Hello,
We're a digital archive that stores digital images of old records and
books. We're about to evaluate glusterfs as a solution to our main
storage needs. I'm soliciting advice from both glusterfs crew but also
other users with similar needs.
Today we've got about 30 million original images, there is the high
quality originals and batch processed highly compressed copy that's used
by our customers.
So this gives 30 million large files (3-12MB) plus 30 million converted
copies that lands in about 500KB per image.

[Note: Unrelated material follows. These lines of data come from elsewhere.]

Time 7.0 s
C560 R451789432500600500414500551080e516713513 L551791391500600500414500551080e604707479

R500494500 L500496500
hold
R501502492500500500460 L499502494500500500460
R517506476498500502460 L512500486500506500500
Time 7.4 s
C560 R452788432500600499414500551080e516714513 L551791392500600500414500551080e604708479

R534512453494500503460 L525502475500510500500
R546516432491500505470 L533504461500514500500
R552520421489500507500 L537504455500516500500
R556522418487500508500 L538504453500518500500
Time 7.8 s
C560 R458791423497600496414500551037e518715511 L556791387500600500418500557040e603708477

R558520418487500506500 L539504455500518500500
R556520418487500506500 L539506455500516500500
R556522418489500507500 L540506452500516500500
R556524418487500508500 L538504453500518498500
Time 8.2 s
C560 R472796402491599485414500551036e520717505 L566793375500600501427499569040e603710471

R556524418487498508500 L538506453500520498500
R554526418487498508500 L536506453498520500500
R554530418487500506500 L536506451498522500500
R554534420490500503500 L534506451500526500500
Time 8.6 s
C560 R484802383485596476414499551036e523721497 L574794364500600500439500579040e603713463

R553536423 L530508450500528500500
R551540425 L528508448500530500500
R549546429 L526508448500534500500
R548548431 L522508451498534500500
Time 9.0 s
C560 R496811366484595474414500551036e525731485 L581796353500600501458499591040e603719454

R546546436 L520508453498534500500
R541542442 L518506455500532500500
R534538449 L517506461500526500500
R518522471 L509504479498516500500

The use-cases are a bit different: the big images will written once and
batched read-only once or twice a year.
The small images will be written once or twice a year, but read-accessed
24/7, and is more latency sensitive.
We want the data replicated at least 3 times physically (box-wise), so
we've ordered 3 test servers with 24x3TB "enterprise" SATA disks each
with an areca card + bbu. We'll probably be running the tests feeding
raid volumes to glusterfs, and from what I've seen this seems to be a
standard.
Possible future:
Since our storage system will be in it for a really long term, we're
looking at the total economics of the solution vs. the data safety concerns.
We've seen suggestions on letting glusterfs manage the disk directly.
The way I see it, this would give a win in that
1) We would be using all disks, no RAID/spare storage overhead
2) No RAID-rebuilds
3) ...
4) Profit
Also, we know that any long time system we build should be planned with
replacing disks continuously.
So in my mind we could buy quality boxes with 24-36 disks run by 3-4
SATA controller cards (Marvell?), using cheap and large desktop disks
(maybe not the "green" variety). We could have a reporting system on top
of glusterfs that reports defective disks that would be replaced as part
of our on-duty maintenance. Since the storage is replicated over 3+
boxes, the breakage of a single disk would not compromise the data
safety as long as the disks are replaced in timely manner.
I would be very interested to hear other peoples experience or ideas
about storing this kind of data, and particular on the pros/cons on the
pass-thru/direct disk model.
Any constructive input is welcome!
Regards,
Magnus Näslund